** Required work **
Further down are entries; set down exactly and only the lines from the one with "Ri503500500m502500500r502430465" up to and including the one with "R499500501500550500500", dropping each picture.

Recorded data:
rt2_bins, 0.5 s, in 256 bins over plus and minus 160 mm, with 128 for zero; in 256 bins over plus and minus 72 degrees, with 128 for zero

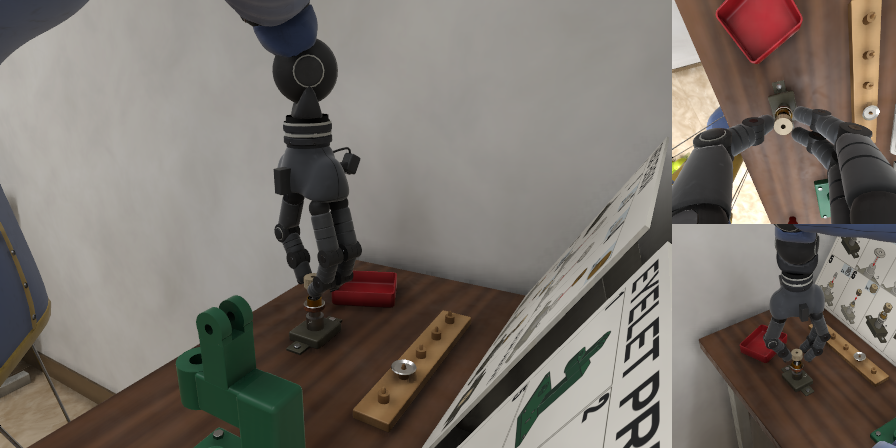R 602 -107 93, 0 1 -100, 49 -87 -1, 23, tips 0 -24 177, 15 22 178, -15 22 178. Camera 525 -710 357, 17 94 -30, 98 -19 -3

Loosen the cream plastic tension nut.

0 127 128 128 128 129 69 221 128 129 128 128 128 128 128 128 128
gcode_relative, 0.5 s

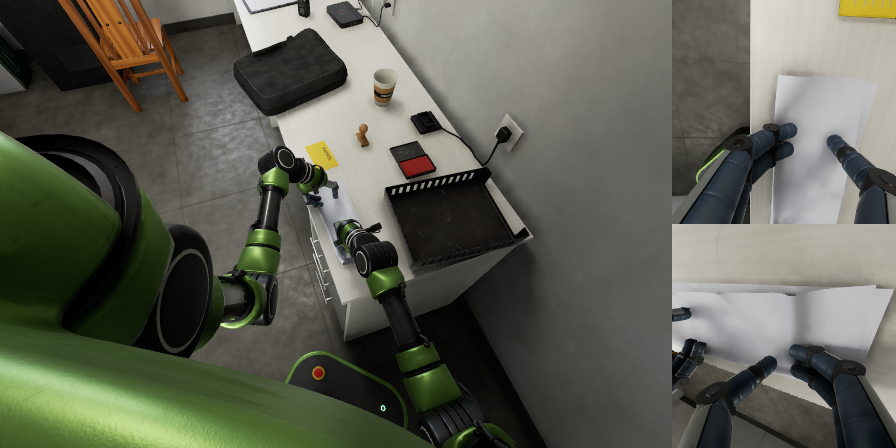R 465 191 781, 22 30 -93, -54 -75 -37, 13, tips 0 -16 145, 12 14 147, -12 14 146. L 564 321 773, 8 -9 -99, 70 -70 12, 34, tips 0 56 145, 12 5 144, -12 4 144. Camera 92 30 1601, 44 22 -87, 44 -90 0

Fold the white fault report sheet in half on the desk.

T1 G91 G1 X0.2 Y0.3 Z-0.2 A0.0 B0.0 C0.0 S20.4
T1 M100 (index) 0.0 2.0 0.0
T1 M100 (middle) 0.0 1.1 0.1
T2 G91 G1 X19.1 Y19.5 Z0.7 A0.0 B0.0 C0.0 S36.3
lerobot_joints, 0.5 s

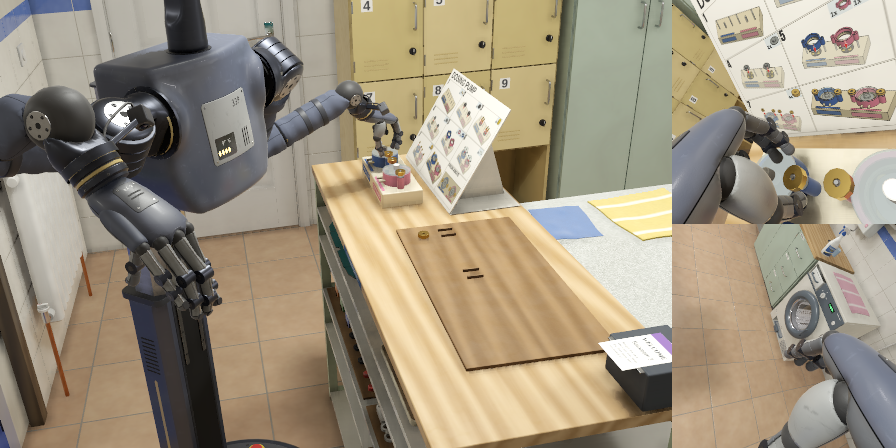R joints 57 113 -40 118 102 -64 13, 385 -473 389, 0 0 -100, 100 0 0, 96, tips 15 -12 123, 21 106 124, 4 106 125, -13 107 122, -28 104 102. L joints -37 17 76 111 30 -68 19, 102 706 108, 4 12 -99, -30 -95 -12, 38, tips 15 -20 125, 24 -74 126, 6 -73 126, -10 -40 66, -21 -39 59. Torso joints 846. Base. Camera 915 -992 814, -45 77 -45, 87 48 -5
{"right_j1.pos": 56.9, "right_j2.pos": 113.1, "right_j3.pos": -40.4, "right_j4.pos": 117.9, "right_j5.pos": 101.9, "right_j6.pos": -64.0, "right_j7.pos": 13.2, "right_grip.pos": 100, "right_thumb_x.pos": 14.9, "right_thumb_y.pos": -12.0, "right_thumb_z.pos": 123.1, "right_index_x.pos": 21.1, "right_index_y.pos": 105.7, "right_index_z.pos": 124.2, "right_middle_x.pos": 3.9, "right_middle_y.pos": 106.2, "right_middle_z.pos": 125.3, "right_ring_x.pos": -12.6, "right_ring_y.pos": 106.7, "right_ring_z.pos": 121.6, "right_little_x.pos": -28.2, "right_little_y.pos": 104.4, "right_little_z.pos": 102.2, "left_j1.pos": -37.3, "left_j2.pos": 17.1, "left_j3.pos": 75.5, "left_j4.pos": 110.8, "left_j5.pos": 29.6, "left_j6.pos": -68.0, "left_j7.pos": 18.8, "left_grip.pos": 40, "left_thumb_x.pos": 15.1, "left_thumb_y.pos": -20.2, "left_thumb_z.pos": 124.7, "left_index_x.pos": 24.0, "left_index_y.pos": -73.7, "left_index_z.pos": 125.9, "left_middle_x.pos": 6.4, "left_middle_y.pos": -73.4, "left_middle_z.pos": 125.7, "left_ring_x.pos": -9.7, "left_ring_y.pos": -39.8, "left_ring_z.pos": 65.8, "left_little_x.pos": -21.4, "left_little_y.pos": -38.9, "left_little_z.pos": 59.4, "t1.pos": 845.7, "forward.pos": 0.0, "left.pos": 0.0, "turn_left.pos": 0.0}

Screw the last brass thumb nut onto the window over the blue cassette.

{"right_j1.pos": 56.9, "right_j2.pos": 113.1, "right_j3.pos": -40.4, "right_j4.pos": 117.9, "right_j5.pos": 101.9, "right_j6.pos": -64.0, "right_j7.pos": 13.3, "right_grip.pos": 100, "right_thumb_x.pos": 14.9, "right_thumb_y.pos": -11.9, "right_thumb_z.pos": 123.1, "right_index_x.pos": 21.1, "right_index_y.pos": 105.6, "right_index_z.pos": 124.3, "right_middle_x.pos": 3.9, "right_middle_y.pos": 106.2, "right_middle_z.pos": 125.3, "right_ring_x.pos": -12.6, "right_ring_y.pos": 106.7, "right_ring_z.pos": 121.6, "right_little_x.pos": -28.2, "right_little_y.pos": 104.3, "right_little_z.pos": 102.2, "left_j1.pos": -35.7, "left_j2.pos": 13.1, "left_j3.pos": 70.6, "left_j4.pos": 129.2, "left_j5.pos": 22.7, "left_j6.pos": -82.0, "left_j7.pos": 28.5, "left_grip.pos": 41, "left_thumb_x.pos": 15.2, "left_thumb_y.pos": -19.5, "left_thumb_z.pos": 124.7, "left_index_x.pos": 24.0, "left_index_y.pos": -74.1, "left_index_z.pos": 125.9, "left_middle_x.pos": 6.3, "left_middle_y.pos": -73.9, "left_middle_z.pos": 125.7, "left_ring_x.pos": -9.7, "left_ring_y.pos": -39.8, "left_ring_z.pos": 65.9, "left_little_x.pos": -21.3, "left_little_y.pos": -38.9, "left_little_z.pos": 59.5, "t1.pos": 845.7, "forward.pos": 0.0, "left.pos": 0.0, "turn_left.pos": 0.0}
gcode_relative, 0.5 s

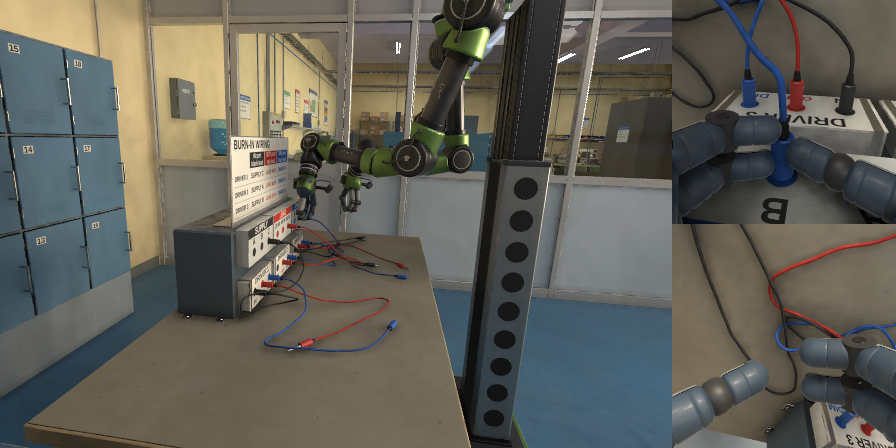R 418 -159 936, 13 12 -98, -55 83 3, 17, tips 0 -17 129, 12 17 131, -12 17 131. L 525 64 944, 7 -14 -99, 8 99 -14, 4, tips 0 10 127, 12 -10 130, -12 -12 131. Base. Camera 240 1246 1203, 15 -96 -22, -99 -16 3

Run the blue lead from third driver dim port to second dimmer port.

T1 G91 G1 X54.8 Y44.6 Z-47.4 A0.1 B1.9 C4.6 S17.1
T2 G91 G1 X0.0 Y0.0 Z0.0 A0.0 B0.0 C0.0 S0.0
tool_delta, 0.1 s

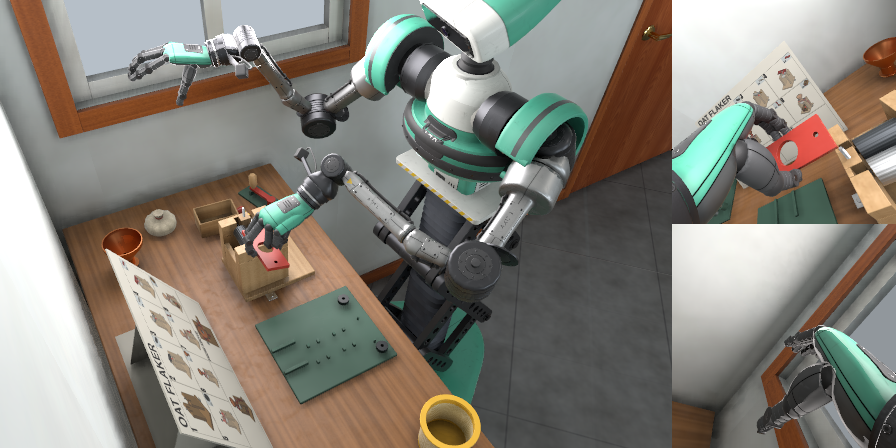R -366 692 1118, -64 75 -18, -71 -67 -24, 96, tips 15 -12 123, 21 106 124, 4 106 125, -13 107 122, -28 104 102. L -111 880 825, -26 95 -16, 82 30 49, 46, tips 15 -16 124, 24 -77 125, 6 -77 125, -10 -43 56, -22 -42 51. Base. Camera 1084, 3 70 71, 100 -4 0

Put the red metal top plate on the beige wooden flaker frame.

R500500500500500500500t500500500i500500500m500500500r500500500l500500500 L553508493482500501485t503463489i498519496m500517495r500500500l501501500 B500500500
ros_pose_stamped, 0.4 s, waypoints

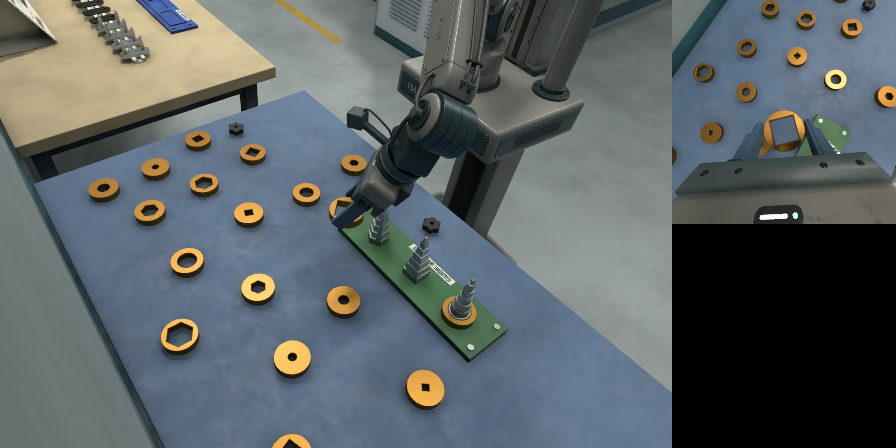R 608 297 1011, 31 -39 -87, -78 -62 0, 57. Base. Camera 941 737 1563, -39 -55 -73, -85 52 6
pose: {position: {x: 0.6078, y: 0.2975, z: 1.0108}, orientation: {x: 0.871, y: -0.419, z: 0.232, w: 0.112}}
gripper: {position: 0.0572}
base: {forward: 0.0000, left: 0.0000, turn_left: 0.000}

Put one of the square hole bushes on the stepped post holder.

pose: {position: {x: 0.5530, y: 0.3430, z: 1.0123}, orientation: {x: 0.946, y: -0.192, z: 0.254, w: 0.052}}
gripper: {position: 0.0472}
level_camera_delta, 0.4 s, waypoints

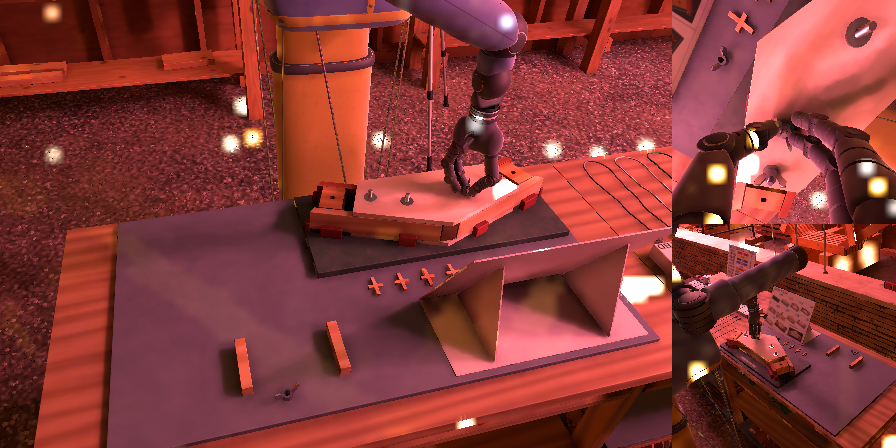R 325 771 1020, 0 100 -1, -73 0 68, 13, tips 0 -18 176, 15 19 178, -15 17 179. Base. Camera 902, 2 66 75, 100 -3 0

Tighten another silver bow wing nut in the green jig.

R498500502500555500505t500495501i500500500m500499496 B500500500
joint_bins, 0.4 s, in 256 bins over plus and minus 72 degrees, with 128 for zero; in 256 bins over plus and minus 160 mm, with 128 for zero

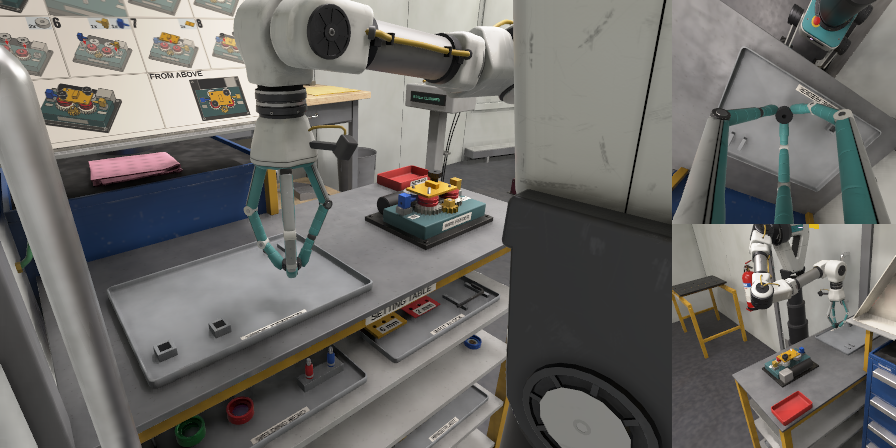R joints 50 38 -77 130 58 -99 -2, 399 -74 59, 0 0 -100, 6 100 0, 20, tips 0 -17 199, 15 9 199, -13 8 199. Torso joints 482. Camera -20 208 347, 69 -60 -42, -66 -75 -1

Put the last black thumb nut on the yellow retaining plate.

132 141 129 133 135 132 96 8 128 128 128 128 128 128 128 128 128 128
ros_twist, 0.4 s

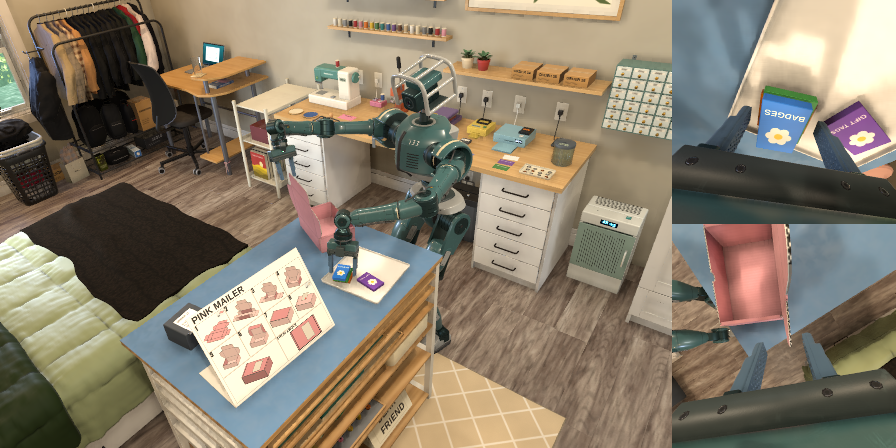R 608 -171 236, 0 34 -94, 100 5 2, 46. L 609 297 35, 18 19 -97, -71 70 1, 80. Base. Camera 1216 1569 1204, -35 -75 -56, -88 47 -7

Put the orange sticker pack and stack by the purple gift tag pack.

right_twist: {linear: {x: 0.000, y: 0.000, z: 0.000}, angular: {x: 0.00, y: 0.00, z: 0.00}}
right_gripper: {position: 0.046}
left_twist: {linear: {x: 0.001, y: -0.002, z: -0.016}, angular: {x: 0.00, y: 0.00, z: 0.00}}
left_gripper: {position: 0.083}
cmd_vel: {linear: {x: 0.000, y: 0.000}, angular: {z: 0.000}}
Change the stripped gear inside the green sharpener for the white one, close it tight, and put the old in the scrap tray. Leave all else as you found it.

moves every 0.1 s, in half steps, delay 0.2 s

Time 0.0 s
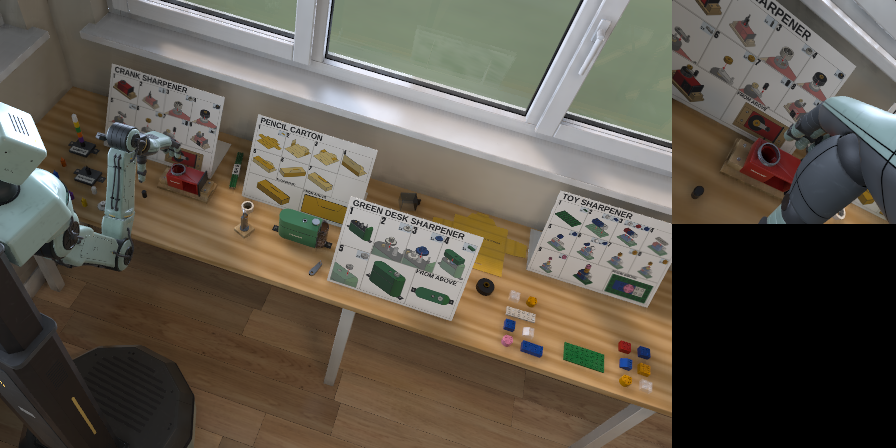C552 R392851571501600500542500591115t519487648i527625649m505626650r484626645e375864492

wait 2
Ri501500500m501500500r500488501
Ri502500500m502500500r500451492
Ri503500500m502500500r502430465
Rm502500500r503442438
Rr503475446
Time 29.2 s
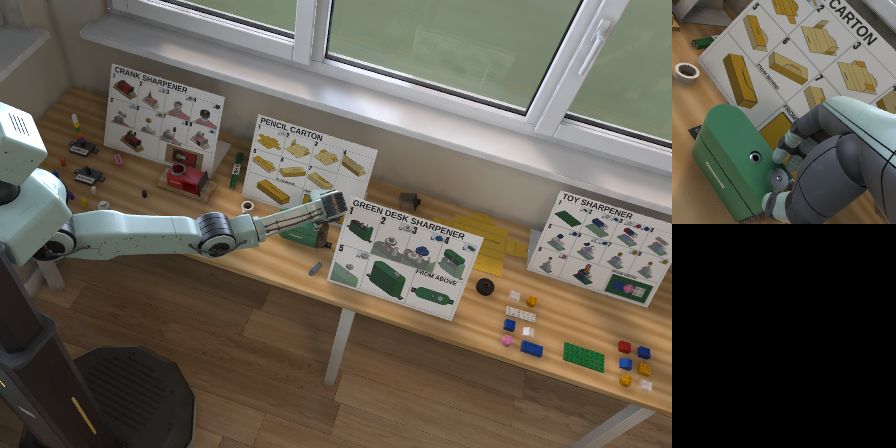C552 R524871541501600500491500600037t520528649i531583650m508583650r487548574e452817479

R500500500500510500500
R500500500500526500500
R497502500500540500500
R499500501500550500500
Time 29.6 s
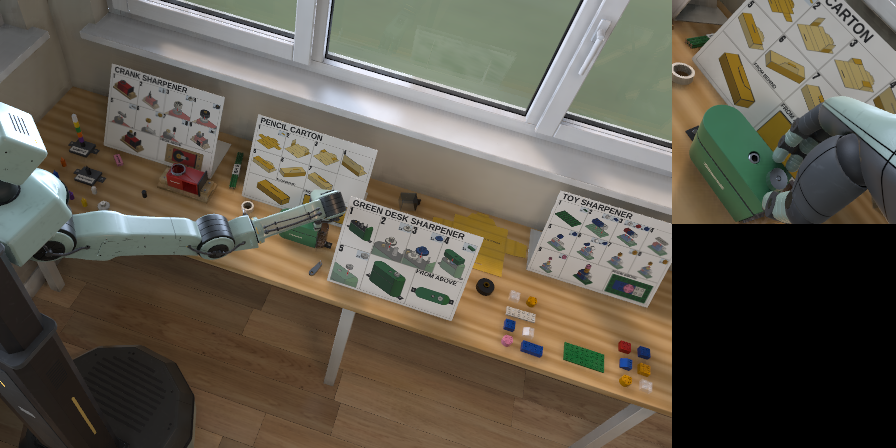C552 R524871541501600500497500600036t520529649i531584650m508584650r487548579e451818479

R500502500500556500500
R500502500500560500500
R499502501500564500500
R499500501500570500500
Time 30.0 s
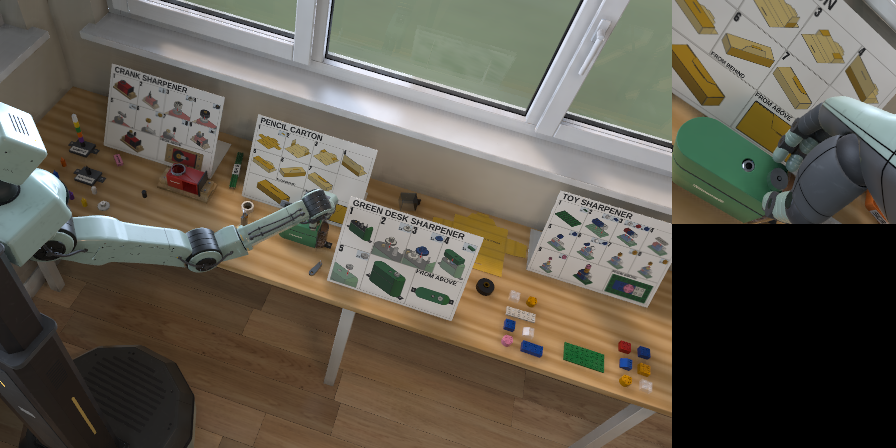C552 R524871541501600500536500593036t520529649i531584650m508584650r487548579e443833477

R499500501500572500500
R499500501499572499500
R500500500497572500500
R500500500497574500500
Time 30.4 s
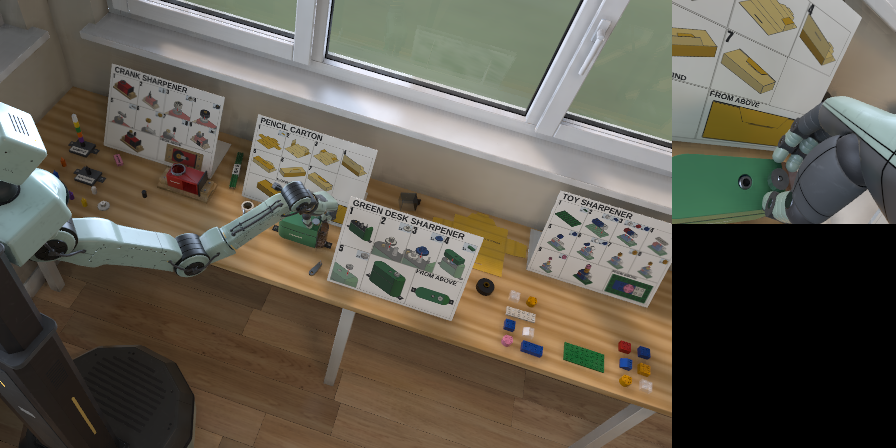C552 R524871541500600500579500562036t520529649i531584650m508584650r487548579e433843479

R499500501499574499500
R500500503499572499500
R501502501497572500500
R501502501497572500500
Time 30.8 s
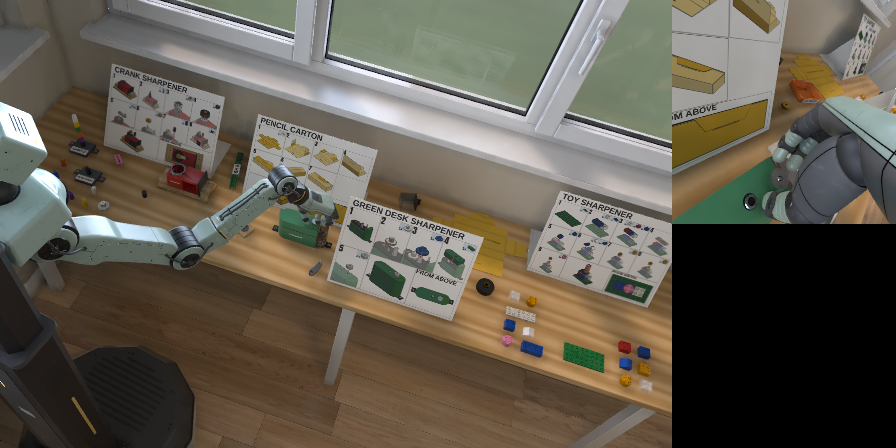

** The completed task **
Ri503500500m502500500r502430465
Rm502500500r503442438
Rr503475446
Time 29.2 s
C552 R524871541501600500491500600037t520528649i531583650m508583650r487548574e452817479

R500500500500510500500
R500500500500526500500
R497502500500540500500
R499500501500550500500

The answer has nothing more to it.